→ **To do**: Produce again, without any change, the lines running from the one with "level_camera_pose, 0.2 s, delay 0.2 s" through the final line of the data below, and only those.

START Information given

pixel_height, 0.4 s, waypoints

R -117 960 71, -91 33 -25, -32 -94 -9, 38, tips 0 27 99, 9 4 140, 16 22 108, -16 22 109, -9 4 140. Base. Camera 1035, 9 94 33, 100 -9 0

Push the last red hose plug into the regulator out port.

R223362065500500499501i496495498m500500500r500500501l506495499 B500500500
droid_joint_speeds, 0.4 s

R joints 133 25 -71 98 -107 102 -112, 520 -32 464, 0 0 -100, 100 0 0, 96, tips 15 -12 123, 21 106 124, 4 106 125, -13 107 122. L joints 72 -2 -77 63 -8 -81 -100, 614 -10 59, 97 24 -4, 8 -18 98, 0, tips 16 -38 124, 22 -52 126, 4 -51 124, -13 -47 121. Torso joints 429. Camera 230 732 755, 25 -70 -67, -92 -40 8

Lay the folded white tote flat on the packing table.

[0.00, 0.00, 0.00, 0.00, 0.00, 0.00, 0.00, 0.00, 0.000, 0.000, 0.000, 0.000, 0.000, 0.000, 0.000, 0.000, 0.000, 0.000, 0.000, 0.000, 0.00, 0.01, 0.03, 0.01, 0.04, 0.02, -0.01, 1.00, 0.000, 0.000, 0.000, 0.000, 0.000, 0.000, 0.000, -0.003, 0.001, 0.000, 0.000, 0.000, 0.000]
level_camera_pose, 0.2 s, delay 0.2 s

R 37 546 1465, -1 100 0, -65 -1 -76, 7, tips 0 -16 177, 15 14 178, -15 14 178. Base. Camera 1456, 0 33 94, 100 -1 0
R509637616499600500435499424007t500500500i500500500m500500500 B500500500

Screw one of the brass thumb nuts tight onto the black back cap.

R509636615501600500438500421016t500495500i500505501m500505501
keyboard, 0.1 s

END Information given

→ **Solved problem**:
level_camera_pose, 0.2 s, delay 0.2 s

R 37 546 1465, -1 100 0, -65 -1 -76, 7, tips 0 -16 177, 15 14 178, -15 14 178. Base. Camera 1456, 0 33 94, 100 -1 0
R509637616499600500435499424007t500500500i500500500m500500500 B500500500

Screw one of the brass thumb nuts tight onto the black back cap.

R509636615501600500438500421016t500495500i500505501m500505501
keyboard, 0.1 s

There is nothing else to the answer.